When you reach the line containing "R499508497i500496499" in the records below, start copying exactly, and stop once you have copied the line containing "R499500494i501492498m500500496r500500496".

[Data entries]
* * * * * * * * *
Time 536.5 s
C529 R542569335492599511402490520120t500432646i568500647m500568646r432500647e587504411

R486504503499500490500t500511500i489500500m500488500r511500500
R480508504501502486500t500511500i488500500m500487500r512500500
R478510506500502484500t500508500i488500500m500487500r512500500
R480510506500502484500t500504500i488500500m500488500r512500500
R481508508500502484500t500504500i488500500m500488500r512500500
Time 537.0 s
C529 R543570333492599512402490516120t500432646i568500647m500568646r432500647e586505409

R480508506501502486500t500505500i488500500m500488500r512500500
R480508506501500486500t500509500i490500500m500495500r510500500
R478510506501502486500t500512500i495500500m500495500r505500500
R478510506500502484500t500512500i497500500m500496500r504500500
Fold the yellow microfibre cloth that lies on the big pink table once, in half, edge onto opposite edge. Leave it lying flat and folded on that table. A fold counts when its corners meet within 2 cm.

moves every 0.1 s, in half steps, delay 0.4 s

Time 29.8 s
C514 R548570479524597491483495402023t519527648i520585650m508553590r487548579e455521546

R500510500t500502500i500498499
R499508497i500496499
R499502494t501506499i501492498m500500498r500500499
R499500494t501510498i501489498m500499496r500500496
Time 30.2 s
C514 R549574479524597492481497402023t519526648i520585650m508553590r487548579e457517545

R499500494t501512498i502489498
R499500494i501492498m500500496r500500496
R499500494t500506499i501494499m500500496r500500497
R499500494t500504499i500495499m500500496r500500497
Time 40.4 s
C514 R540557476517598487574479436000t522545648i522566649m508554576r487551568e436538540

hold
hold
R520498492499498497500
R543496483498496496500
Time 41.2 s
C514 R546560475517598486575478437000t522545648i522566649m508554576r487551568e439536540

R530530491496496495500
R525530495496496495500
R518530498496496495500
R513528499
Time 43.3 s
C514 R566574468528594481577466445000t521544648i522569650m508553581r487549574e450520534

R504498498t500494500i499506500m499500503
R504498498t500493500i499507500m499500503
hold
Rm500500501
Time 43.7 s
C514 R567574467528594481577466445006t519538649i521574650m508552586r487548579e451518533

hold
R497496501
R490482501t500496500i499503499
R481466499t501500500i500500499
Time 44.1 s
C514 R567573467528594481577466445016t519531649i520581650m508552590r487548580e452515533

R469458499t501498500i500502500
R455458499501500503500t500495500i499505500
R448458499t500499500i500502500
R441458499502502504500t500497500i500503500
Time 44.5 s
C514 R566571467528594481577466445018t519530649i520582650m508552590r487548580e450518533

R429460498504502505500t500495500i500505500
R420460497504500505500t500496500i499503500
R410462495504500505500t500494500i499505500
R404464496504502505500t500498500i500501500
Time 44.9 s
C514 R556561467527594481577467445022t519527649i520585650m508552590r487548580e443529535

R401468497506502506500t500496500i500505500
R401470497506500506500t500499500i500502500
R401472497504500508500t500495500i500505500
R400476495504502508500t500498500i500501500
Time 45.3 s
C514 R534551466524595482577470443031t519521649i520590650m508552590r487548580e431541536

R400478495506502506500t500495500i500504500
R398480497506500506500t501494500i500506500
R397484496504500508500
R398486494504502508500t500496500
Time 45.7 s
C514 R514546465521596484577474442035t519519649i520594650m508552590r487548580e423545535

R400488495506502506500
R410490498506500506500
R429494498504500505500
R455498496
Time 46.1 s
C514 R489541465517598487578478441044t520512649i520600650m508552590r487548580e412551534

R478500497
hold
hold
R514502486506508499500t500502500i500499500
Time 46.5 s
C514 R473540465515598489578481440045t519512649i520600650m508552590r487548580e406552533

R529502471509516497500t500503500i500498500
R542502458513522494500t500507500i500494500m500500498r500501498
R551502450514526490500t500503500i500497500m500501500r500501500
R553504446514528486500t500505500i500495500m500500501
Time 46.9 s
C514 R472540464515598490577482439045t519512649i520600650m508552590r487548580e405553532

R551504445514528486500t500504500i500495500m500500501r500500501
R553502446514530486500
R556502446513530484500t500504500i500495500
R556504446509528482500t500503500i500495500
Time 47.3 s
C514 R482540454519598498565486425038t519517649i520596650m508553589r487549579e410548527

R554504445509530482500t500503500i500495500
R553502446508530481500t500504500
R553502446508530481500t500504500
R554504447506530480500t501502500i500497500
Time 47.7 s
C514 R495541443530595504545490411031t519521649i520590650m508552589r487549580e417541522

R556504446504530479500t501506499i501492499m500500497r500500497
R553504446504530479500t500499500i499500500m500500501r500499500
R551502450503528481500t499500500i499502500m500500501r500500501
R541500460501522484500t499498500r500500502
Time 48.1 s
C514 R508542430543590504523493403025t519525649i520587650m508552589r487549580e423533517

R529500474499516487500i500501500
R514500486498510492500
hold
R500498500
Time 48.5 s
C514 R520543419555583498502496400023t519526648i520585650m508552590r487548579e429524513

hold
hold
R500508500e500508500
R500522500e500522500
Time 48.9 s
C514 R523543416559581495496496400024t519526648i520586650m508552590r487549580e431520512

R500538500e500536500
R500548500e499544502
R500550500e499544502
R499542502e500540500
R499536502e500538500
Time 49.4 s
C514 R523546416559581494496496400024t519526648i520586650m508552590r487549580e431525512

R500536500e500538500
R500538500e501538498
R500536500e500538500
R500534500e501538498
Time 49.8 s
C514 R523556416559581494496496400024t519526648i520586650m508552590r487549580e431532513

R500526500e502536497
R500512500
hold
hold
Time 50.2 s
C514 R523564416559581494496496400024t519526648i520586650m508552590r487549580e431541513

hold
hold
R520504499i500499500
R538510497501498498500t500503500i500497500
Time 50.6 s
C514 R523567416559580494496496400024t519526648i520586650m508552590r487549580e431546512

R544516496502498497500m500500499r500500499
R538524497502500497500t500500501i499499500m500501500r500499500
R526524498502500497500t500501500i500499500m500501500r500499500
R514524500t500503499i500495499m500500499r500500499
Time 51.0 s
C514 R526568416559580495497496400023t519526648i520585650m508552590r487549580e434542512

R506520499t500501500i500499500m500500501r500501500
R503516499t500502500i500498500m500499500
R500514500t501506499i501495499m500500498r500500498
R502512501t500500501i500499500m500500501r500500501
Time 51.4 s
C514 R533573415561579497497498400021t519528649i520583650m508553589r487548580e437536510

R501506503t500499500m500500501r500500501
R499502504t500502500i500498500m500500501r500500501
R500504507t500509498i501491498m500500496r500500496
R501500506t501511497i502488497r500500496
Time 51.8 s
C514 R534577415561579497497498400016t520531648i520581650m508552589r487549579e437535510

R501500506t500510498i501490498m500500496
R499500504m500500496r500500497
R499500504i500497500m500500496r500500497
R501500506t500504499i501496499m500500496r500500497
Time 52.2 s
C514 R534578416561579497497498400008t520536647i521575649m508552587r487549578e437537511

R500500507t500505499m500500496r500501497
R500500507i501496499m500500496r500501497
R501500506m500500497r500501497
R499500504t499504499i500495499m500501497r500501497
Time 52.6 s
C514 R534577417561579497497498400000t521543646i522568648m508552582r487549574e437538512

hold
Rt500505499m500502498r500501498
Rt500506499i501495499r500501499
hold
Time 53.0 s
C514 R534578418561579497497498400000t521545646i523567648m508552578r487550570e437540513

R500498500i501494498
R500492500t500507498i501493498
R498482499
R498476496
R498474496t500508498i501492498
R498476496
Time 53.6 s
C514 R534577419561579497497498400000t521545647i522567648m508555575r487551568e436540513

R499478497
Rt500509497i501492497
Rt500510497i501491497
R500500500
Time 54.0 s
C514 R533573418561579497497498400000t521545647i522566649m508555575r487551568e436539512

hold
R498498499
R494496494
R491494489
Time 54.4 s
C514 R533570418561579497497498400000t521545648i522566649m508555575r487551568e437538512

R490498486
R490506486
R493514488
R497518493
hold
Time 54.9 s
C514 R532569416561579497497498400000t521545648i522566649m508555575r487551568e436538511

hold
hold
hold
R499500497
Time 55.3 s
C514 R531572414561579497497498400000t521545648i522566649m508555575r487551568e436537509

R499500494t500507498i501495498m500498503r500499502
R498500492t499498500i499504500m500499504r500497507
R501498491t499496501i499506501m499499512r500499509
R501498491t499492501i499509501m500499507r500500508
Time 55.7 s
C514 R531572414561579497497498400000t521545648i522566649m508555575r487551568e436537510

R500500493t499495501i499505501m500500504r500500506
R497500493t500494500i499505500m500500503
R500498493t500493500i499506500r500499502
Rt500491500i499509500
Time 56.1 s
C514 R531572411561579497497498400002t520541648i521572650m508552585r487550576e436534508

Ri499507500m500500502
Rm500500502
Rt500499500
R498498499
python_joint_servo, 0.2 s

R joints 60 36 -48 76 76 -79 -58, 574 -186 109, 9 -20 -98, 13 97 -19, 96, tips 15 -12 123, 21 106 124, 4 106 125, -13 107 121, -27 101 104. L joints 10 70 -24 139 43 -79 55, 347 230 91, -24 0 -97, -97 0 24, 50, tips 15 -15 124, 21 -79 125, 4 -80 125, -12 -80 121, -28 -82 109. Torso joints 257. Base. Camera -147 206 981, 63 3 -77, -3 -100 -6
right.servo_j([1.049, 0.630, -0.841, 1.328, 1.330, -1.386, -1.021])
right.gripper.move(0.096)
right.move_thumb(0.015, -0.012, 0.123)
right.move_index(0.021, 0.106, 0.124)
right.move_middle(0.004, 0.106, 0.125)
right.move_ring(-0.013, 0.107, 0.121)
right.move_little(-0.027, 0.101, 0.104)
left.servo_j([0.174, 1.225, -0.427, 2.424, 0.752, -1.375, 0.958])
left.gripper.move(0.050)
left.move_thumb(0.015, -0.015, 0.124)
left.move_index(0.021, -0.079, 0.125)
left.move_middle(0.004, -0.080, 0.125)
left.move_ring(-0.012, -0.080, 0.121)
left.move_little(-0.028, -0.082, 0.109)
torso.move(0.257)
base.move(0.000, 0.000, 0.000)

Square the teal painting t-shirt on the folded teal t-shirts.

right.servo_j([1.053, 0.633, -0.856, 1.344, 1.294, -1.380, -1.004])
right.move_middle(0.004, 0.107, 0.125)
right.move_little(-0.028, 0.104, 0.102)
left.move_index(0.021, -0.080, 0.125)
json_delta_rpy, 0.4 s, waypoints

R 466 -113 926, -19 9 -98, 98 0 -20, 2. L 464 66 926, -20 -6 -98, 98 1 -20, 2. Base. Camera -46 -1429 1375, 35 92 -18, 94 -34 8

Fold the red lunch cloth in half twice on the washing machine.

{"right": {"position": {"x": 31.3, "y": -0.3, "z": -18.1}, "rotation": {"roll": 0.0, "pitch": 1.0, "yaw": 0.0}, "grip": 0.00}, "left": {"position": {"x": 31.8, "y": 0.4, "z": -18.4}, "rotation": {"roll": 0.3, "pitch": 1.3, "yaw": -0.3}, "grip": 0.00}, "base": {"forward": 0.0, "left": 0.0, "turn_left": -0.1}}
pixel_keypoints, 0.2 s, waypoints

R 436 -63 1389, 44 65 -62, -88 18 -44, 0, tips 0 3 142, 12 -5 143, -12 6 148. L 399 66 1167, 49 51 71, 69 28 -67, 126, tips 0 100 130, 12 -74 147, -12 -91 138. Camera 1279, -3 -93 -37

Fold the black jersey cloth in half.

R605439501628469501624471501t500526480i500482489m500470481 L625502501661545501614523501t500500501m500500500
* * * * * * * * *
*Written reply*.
R499508497i500496499
R499502494t501506499i501492498m500500498r500500499
R499500494t501510498i501489498m500499496r500500496
Time 30.2 s
C514 R549574479524597492481497402023t519526648i520585650m508553590r487548579e457517545

R499500494t501512498i502489498
R499500494i501492498m500500496r500500496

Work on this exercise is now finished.